In a bipartisan letter sent last Friday, Reps. Nita Lowey, D-N.Y., and Chris Smith, R-N.J., were among 116 House lawmakers who also urged President Donald Trump to keep the office staffed following reports that it would be left empty after July 1.

The special envoy post, which was mandated in the Global Anti-Semitism Review Act of 2004, has been unfilled since Trump’s inauguration in late January. The special envoy monitors acts of anti-Semitism abroad, document the cases in State Department reports, and consults with domestic and international nongovernmental organizations.

Smith, the primary author of the 2004 amendment, said in a news release that the position is especially important now “in the fight against this terrible hate that is on the rise in the world.”

“Seventy-two years after the Holocaust ended,” he said, “anti-Semites continue to target the Jewish people for discrimination, destruction of property and even death.”

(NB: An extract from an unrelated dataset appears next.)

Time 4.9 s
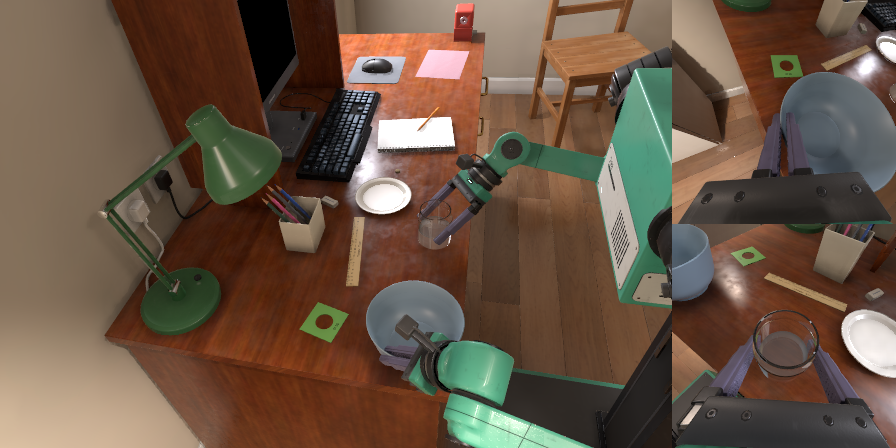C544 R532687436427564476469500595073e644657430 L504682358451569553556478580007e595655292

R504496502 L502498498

Separately, Sen. Ben Cardin, D-Md., the senior Democrat on the Foreign Relations Committee, wrote Trump urging the president to name an anti-Semitism envoy and a White House liaison to the Jewish community.

“These officials have been critical for working with all levels of government, including multilateral organizations to facilitate the protection of, address stereotypes and prejudice towards, and provide education and community and coalition building tools for the wider public on and with Jewish communities, including Jewish-American heritage,” Cardin said in his letter sent Wednesday.